At baseline and every follow-up visit, best-corrected visual acuity was recorded, undilated slit lamp evaluation was done with ×45 magnification to detect iris neovascularization (NVI), gonioscopy was performed to detect the neovascularization of the anterior chamber angle, and dilated fundus examination was done to document findings associated with BRAO and BRVO such as quadrantic involvement, macular status, and retinal neovascularization at disc (NVD) or elsewhere (NVE). Fundus fluorescein angiography (FFA) was done once at baseline, and OCT was done at every visit (Cirrus spectral domain-OCT, Carl Zeiss Meditec, Dublin, USA).
All patients underwent a thorough systemic evaluation including measurement of blood pressure (BP), fasting and postprandial blood sugar levels, renal profile including blood urea and serum creatinine levels, fasting lipid profile, including total cholesterol, low-density lipoprotein (LDL), high-density lipoprotein, very LDL, total triglycerides, and serum homocysteine levels. Inflammatory markers tested were anti-nuclear antibody, double-stranded DNA, c-ANCA, and RA factor. All patients also underwent electrocardiogram, echocardiography, and cardiologist's consultation to determine underlying cardiovascular disease.
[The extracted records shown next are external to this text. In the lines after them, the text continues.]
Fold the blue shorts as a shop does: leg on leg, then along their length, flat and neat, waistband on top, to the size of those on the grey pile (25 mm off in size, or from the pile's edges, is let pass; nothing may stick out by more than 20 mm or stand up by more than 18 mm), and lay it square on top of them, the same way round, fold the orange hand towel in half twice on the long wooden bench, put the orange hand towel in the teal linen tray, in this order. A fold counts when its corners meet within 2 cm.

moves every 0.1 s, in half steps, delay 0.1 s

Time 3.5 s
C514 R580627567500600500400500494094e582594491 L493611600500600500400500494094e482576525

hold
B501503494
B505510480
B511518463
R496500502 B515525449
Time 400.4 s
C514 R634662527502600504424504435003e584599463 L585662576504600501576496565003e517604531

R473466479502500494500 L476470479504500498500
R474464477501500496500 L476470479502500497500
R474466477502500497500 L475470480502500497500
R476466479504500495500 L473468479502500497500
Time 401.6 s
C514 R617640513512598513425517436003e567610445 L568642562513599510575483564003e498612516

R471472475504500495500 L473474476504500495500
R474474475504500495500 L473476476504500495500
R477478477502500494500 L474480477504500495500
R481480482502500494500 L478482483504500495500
All eyes were treated with scatter laser photocoagulation in the involved quadrant or hemisphere and laser was guided by the extent of capillary drop out seen on the FFA. Intravitreal bevacizumab (1.25 mg/0.05 ml) was injected in eyes that showed the presence of macular edema or persistent neovascularization despite laser. Reinjections were based on the persistence of macular edema at every visit.
The mean age at presentation was 54 ± 7.8 years (Interquartile range: 53–60 years, range: 39–60 years), patients were predominantly men (83%) and both right and left eyes were equally involved.
Systemic associations, clinical characteristics, and treatment outcomes of all six patients are presented in Table 1. Four eyes had quadrantic, and two had hemispheric involvement. Fundus evaluation revealed narrowing and cattle tracking of blood in arteries and dilated tortuous veins in the involved quadrant or hemisphere. In addition, retinal whitening and/or featureless retina and flame shaped and blot hemorrhages were noted in the involved quadrant [Figs. 1a, e and Fig. 2a]. FFA revealed delay in filling of the involved artery and gross delay in venous filling [Figs. 1b–d, f–h, and 2b–d] along with large areas of capillary nonperfusion (CNP). A clear demarcation zone was seen between the ischemic and perfused retina in all the eyes. The OCT done through the region of occlusion showed hyperreflectivity and increased thickness of inner retinal layers and decreased reflectivity in the outer retinal layers suggestive of arterial occlusion. Follow-up OCT's revealed thinning of the ganglion cell layer after the resolution of the occlusion [Fig. 3].
One eye developed NVD even after scatter laser to the involved area and was given intravitreal bevacizumab along with additional panretinal photocoagulation, following which the NVD resolved. Two separate eyes received intravitreal bevacizumab due to the presence of cystoid macular edema [Table 1]. One eye with NVE had massive neovascularization with a tractional retinal detachment involving the macula at presentation itself.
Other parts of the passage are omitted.